BEH, POSSO DIRE CHE, DOPO MILLENNI, QUESTO CAPITOLO CHIUDE I GIOCHI. LETTERALMENTE. 
LA STORIA NON FINIRA' QUI, PERCHE' HO BISOGNO DI SPIEGARE ALCUNE COSE DOPO L'USCITA DI ANNIE DAGLI HUNGER GAMES. 
FINALMENTE, ARRIVATI AL CAPITOLO 30, I GIOCHI SONO CONCLUSI.
DEVO RINGRAZIARE ALCUNE PERSONE CHE HANNO FATTO SI CHE IO RIPRENDESSI A SCRIVERE QUESTA STORIA PER DARLE (E DARVI) UN FINALE. 
CHE DIRE? 
BUONA LETTURA!
UN BACIO, 
LILY

BUONA LETTURA DEI 70esimi HUNGER GAMES E POSSA LA FORTUNA SEMPRE ESSERE A VOSTRO FAVORE


 
. . . . . . . . . . . . . . . . . . . . . . . . . . . . . . 
 

Game over







Annie non riuscì a staccare gli occhi verdi dalla testa mozzata dell'amico, che le rotolò fino ai piedi, immersa in una pozzanghera di sangue carminio.

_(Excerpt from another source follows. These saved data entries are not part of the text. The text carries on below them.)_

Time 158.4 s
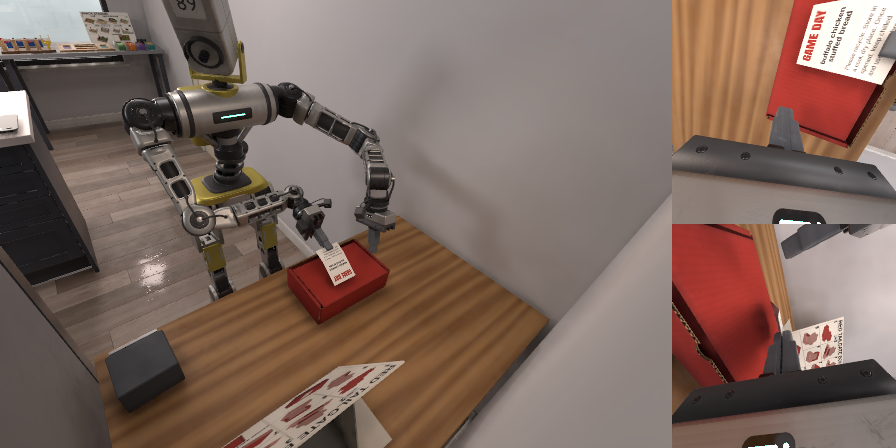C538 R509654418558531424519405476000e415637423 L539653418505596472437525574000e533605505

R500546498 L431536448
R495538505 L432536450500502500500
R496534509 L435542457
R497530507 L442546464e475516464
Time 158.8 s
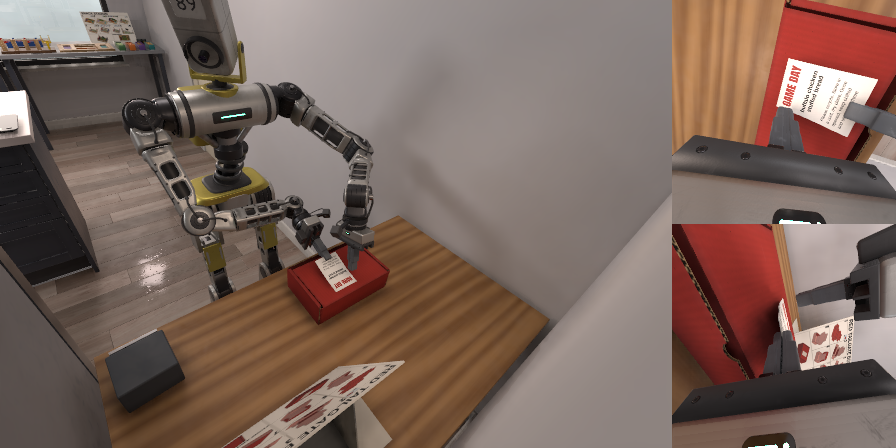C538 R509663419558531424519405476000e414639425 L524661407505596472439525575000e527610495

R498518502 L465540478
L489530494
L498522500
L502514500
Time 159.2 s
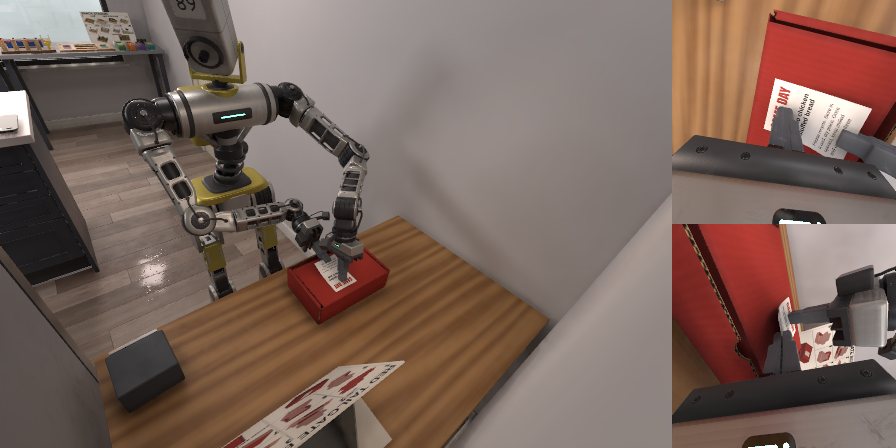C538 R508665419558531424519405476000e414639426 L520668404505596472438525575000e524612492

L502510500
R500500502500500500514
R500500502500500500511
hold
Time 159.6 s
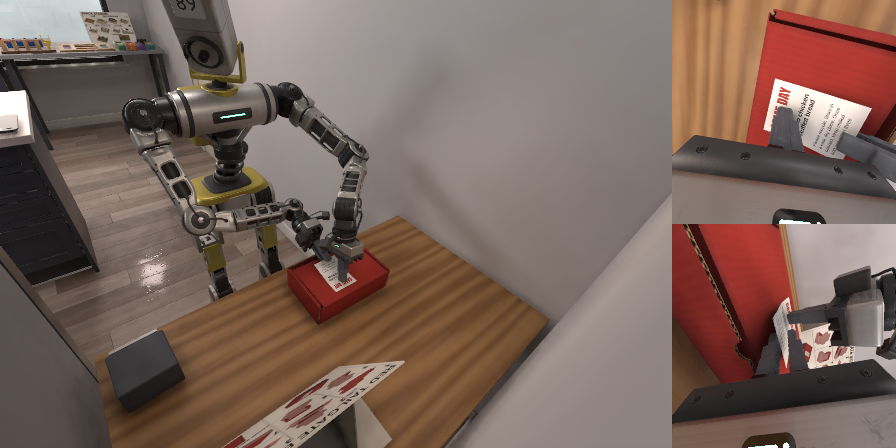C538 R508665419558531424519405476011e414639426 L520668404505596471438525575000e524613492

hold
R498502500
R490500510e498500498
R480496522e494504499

Nonostante ogni cellula del suo il suo corpo le stesse urlando di voltarsi e scappare da quella scena, le gambe non rispondevano ai comandi e fu obbligata da se stessa ad osservare il corpo mutilato di una delle persone che più aveva amato nella sua vita.
Avrebbe voluto urlare e piangere. Forse l'avebbe aiutata. Forse sarebbe riuscita ad espellere dal corpo il disgusto, il terrore ed il dolore che la stavano soffocando. 

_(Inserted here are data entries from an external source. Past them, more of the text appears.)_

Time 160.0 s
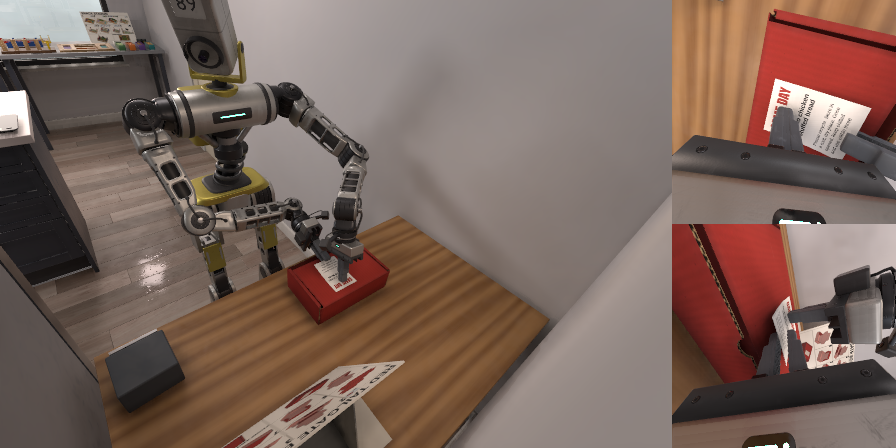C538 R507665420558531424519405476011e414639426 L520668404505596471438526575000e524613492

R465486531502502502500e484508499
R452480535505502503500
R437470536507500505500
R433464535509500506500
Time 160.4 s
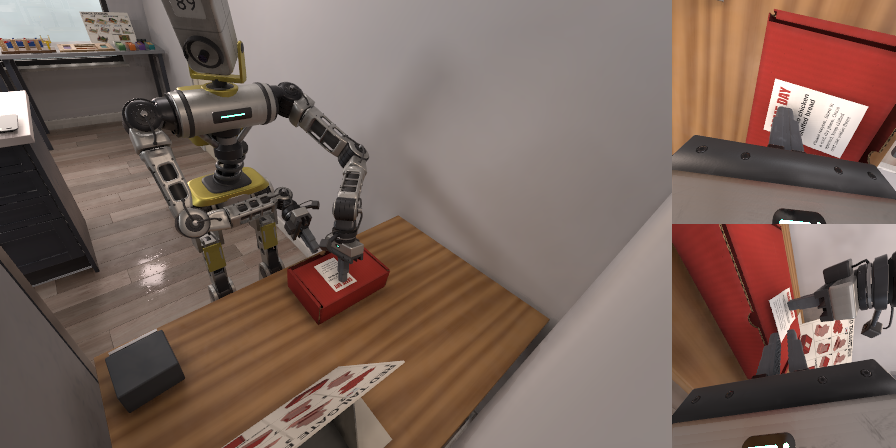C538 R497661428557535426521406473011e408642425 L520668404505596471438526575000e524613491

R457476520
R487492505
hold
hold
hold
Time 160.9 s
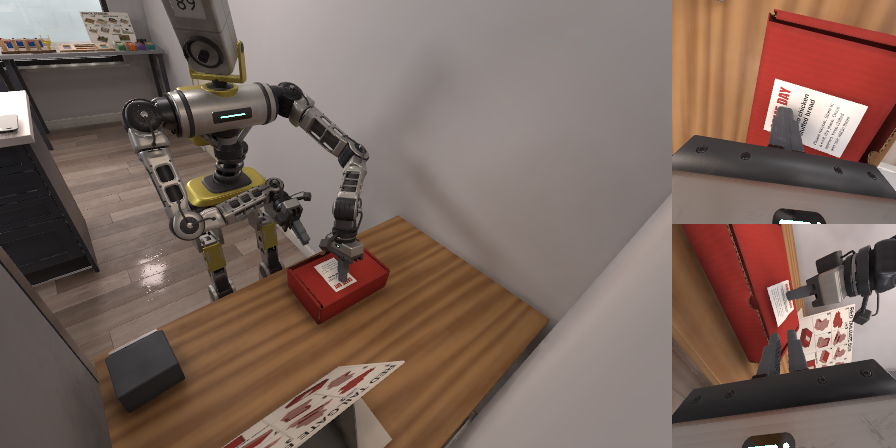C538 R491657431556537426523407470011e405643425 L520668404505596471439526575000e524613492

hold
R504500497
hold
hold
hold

Gli occhi azzurri di Euer la fissavano dal capo reciso, così vacui.. così spenti. 
Il viso dell'amico si sovrappose a quello di Shana e successivamente a quello di Christine. 
Tutte sue vittime
Era lei la responsabile delle loro morti. Il loro sangue l'avrebbe macchiata a vita.

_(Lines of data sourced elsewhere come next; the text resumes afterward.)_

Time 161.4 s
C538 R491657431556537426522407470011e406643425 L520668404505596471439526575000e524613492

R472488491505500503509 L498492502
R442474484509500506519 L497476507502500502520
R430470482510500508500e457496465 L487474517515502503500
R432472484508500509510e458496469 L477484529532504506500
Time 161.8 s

Fu l'istinto di sopravvivenza a farle compiere un passo in avanti, evitando di un soffio la coltellata del tributo dai capelli rossi, che si era lanciato nella sua direzione con foga. 
Cosa le importava di vivere? Erano morti tutti.. 
Cadde a terra, inciampando in una roccia, sbucciandosi i gomiti. 
Non sentì dolore: era morta dentro. Non avrebbe fatto differenza essere uccisa. Anzi, forse desiderava solo che quel maledettissimo pugnale la colpisse al cuore. Sarebbe stata una benedizione. Non avrebbe avuto più sulle spalle il peso della morte di Euer, o sulle mani il sangue di Catherinne. Nessuno l'avrebbe guardata come un'assassina. Sarebbe stata solo una delle tante vittime degli Hunger Games. 
Una lacrima, unica stilla argentata, le rigò il volto sporco di terra. 
"Mi dispiace" sussurrò tra i denti, stringendo forte la ghiaia sotto le dita. 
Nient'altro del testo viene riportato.